Jeri and Carl Goldman are what scientists call a discordant couple: when two people share extended close contact but only one falls ill.

“Understanding why someone doesn't get infected or doesn't get sick is ultimately powerful,” said Dr. Alessandro Sette, a professor at the La Jolla Institute for Immunology.

Dr. Sette’s team is collecting blood samples from discordant couples to identify the mechanisms of this resistance.

This approach has been successful in the development of treatments for HIV. By studying long-term nonprogressors, the small group of people whose bodies can keep HIV under control without drugs, scientists were able to develop a class of HIV-blocking therapies called CCR5 antagonists.

There are several theories about the mechanisms underlying discordant couples, but the most active areas of research involve genetics and pre-exposure to another virus.

Last month, the journal Nature published a study that examined 52 household contacts in the U.K. The researchers found that people with high levels of pre-existing immune cells, called T cells, were less likely to get infected after an exposure.

These T cells are generated by the body after infections with other coronaviruses like the ones that cause the common cold.

The strength of the protection appears modest. The study found having these pre-existing T cells reduced the risk of infection by 6 percent, but research by Dr. Sette’s team shows these cells have a secondary benefit on vaccination.

“People that had this pre-existing T cell reactivity reacted faster and better to vaccination,” he said.

Other researchers have identified certain genes that may be protective against COVID, like the gene responsible for Type O blood. The effect is also small: the risk of infection dropped 12 percent in one study.

“It's quite possible it's going to be a mixed bag with more than one thing that is contributing to this phenomenon,” Dr. Sette said.

There are other potential explanations for a discordant couple. It might be the result of vaccine timing and the effects of waning immunity. If one person was vaccinated more recently than another, the former might have slightly more protection, Sette said.

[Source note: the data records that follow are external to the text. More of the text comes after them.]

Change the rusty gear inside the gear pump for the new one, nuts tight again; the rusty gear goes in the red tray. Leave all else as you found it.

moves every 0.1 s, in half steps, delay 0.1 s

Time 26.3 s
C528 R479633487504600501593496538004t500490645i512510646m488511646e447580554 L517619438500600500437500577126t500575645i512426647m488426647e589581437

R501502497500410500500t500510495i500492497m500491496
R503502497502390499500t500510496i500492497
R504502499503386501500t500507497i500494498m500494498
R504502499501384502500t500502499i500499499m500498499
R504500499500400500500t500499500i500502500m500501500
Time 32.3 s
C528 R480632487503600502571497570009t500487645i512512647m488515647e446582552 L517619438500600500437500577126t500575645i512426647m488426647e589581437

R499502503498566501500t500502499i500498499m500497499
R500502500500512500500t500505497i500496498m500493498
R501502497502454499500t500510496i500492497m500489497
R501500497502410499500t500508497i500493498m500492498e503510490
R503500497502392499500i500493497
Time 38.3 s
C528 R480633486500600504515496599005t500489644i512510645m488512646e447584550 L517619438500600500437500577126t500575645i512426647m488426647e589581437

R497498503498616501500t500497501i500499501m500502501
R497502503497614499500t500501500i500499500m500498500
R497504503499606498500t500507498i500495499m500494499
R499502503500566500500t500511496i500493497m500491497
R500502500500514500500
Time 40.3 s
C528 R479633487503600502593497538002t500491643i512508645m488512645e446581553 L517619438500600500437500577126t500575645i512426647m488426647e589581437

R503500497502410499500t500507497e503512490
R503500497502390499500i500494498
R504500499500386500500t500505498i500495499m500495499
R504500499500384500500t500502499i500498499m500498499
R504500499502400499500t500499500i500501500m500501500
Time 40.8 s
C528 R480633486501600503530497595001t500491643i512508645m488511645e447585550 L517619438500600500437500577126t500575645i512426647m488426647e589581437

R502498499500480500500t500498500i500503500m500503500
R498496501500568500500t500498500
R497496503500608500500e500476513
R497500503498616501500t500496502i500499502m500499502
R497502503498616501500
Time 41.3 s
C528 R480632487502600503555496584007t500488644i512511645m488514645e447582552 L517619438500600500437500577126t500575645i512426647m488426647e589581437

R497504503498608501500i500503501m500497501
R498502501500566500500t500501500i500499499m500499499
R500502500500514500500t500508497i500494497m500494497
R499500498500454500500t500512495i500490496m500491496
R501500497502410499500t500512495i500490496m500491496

Another theory has to do with asymptomatic infection. Perhaps one person was infected several weeks before their partner and didn’t know it, allowing them to build direct immunity against the virus.

Finding a way to leverage the immune cells or genes that drive natural resistance could help scientists develop a pan-coronavirus vaccine or other treatments, Dr. Sette said.

“That could be a broad-spectrum anti-coronavirus weapon,” he said.